My PhD
Title:
Applying novel machine learning techniques to understand the relevance of biomarkers in rare diseases.
Stakeholder:
Amicus Therapeutics
The Research:
To date, there are over 7000 different rare diseases that afflict millions of individuals in the World and are responsible for the deterioration of physical health, mental health, and socioeconomic conditions. These conditions remain a mystery, with around 26% of rare disease patients not surviving beyond the age of 5, suggesting a gap in the literature with no formal diagnostic criteria nor a known cure. Thus, there lies an urgent need to build knowledge on the clinical manifestation of these conditions and to reduce the patient's time to diagnosis.

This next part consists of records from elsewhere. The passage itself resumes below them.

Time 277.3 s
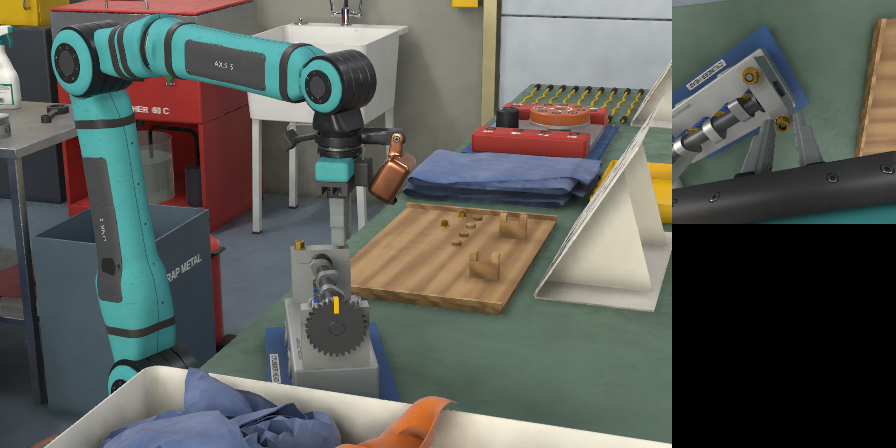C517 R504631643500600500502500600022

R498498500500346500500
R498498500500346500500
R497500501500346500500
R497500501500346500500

The initial focus of the PhD is on a disease known as Fabry (E75.21), a rare lysosomal storage disorder affecting multiple body systems. The disorder may lead to heart disease, kidney disease, strokes, and painful peripheral neuropathy, in addition to several other problems. Although it is X-linked, it can cause serious implications in women as well as men. The symptoms of a classical Fabry patient include painful hands and feet (acroparesthesia), a characteristic rash (angiokeratomas), and abdominal symptoms; in the nonclassical form of the disease, these features may be mild or absent, and the condition usually becomes clinically apparent later in life than in the classical form. As the manifestations are relatively non-specific and/or look clinically similar to other diseases, it can be difficult to diagnose and patients may visit an average of 7 doctors and wait for over 15 years before being diagnosed with Fabry disease. This sequence of specialist visits generates a series of misdiagnosis, which leads to increased patient anxiety, delay in receiving treatment or even incorrect treatment being administered, and worsening of the patient’s disease-related manifestations. Those with an incorrect diagnosis can also miss out on trials of a new treatment, such as that of Substrate reduction therapy. Moreover, the lack of a large patient pool hinders the ability to obtain a common clinical manifestation of the condition.

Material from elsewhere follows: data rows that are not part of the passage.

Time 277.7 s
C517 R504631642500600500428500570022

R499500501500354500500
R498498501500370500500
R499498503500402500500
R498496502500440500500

The project branches out to tackle three different areas of research:
- Applying Reinforcement Learning to understand the relevance of cardiac biomarkers in the early diagnosis of Fabry disease - This stem aims to uncover a series of makers that may indicate an early diagnoses of Fabry in patients with cardiovascular manifestations.
- Detection of Fabry patients through application of machine learning techniques on primary care EHR data - Due to the lack of secondary care data in many rare disease patients and with the aim of identifying contributing factor to diagnosis at the earliest possible stage. This stem aims to prompt suspicion of a possible Fabry diagnosis mainly using primary care data with addition of some secondary care data, if necessary.

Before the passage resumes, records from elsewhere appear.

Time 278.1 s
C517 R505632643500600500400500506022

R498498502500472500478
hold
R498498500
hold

- Applying Machine Learning techniques to monitor Fabry disease progression in renal patients This stem focuses on assessing renal Fabry patients improvement or deterioration, through the analysis of biomarker data, which may lead to a better understanding of both pre- and post- diagnostic biomarkers.
The delay’s in the procurement of Fabry patient data have driven the projects focus onto developing a novel AI modelling technique that thrives in imbalanced scenarios. Currently, Deep Learning techniques combined with Reinforcement Learning are paving the way to improved detection of rare events.